日本人形の伝統美を身近に鑑賞=国際交流基金巡回展「日本の人形」

サンパウロ市モッカ地区の移民博物館(Museu de Imigração)が国際交流基金の巡回展「人形:日本の人形の芸術と美」を7月27日から9月18日まで開催している。
国際交流基金は「日本と世界の友情と絆を育むこと」をミッションに掲げる日本の外務省所管の団体。芸術文化交流や海外での日本語教育、日本研究を中心に、国際的な相互理解の促進活動を行っている。
日本の芸術文化を海外に紹介する活動に力を入れており、国際交流基金が独自に収集した現代美術、工芸、写真、建築、デザイン、マンガ、日本の人形など、約15種類のアート作品の「巡回展プログラム」を継続的に実施している。
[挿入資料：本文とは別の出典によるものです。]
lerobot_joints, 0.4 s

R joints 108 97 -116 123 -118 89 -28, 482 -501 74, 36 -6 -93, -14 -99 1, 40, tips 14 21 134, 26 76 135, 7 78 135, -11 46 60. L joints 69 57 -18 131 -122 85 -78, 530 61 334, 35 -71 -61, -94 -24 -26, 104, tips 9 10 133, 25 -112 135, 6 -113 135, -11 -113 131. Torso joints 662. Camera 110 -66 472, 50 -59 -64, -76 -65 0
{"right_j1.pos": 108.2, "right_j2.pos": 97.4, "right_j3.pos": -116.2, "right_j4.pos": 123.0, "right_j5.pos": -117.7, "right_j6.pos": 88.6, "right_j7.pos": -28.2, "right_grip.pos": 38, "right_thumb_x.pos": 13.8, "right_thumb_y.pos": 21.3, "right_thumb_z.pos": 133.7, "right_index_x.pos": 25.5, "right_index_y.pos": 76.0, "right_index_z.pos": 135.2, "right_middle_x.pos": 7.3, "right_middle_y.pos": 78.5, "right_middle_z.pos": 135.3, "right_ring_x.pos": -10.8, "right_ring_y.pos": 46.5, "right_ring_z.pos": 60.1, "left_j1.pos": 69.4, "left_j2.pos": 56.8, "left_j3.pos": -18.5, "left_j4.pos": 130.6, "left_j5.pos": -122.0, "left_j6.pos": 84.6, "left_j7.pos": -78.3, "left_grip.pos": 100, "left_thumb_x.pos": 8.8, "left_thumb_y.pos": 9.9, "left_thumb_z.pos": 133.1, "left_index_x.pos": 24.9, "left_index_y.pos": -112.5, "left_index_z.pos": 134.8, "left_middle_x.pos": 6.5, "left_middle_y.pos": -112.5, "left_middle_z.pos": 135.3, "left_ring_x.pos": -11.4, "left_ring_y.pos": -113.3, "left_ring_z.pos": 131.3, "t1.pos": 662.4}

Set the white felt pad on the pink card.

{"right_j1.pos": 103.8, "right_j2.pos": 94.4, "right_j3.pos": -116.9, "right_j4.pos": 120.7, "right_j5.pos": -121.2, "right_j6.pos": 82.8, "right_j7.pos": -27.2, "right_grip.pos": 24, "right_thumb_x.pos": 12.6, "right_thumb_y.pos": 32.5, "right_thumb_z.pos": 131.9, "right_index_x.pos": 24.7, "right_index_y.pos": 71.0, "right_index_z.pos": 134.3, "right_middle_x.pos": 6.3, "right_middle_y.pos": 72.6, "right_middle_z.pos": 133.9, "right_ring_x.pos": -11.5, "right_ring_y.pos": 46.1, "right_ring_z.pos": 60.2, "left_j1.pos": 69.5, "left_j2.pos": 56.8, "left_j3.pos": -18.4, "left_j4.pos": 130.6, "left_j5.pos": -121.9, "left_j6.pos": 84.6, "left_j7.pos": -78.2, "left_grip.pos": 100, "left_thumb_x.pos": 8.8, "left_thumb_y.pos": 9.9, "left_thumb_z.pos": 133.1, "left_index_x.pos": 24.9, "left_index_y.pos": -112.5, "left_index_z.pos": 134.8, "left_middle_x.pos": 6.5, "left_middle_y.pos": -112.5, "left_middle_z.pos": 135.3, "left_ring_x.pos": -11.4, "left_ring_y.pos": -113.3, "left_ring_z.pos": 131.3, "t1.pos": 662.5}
巡回展は毎年、世界80カ所の美術館や展示施設で開催しており、今回の特別展「人形」は、特に人気の高い巡回展の一つだという。展示は日本人形文化研究所の林直輝氏、東京国立博物館の三田角之氏が監修し、多くの人形作家が作品提供協力をしている。
館内で展示されているのは、日本の長い歴史の中で培われてきた人形文化の中から、厳選された67体の人形。日本の人形の原型とされている「形代」や、十文字形に作った棒の上部にきれで包んだ顔を付け、小児の祓いに用いられる「天児」、天児に赤ちゃんの産着などの衣装を着せた這子などだ。
節句人形や全国各地の風土や逸話から生まれた郷土人形、大型のものでは浄瑠璃人形の初菊、そして現代で人気のリカちゃん人形やフィギュアといった創作人形まで、日本の人形文化を「子どもの成長を祈る節句人形」、「美術としての人形」、「民俗芸術としての人形」、「人形文化の広がり」の4つのセクションに分けて包括的に展示している。
来館した日本人女性は、「日本でも全国各地の人形を身近に鑑賞できる機会は少ないです。日本人形には怖い印象がありましたが、今回の作品は伝統美を保ちながらかわいらしいデザインばかりで、とても興味深かったです」と話した。